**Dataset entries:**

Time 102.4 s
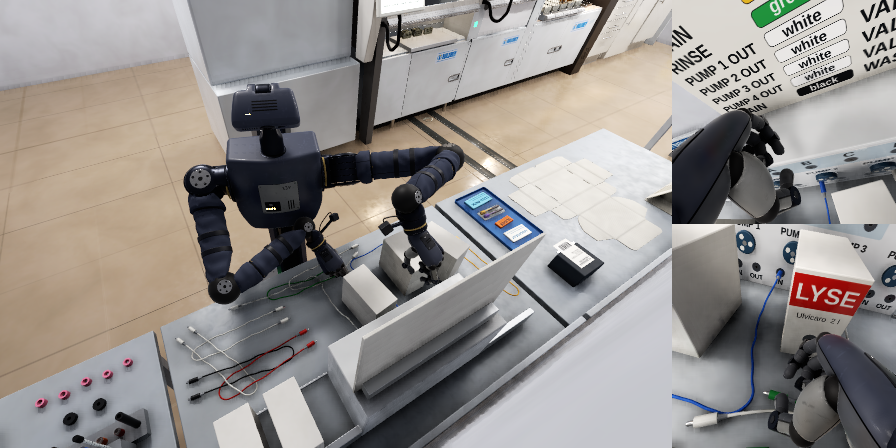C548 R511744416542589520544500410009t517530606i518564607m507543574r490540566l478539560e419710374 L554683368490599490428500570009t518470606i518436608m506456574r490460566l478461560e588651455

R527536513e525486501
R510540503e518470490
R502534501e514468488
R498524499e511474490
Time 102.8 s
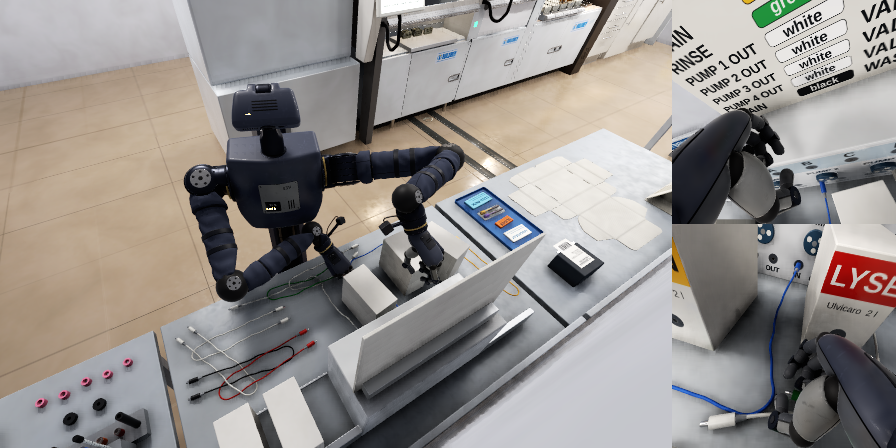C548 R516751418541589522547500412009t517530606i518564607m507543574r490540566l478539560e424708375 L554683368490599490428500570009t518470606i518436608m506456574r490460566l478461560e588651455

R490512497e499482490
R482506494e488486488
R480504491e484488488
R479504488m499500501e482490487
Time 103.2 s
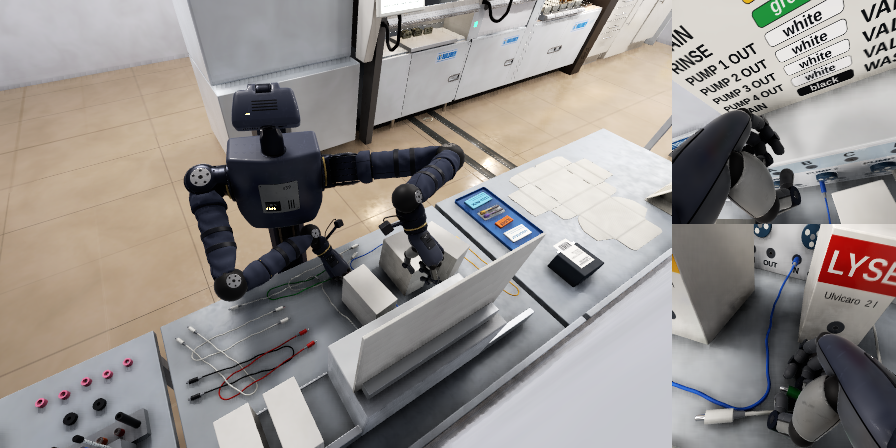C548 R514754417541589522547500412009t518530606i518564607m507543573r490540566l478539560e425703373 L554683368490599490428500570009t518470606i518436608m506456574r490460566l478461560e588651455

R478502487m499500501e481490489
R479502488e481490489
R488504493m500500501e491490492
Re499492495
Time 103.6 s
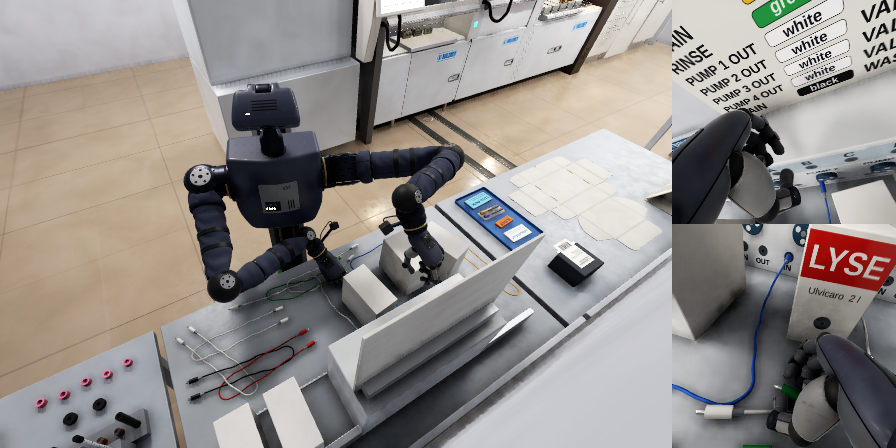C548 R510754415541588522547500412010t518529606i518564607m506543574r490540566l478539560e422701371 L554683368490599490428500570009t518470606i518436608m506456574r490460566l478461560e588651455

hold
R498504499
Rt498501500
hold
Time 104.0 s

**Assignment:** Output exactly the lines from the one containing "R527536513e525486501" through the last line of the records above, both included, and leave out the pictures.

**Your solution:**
R527536513e525486501
R510540503e518470490
R502534501e514468488
R498524499e511474490
Time 102.8 s
C548 R516751418541589522547500412009t517530606i518564607m507543574r490540566l478539560e424708375 L554683368490599490428500570009t518470606i518436608m506456574r490460566l478461560e588651455

R490512497e499482490
R482506494e488486488
R480504491e484488488
R479504488m499500501e482490487
Time 103.2 s
C548 R514754417541589522547500412009t518530606i518564607m507543573r490540566l478539560e425703373 L554683368490599490428500570009t518470606i518436608m506456574r490460566l478461560e588651455

R478502487m499500501e481490489
R479502488e481490489
R488504493m500500501e491490492
Re499492495
Time 103.6 s
C548 R510754415541588522547500412010t518529606i518564607m506543574r490540566l478539560e422701371 L554683368490599490428500570009t518470606i518436608m506456574r490460566l478461560e588651455

hold
R498504499
Rt498501500
hold
Time 104.0 s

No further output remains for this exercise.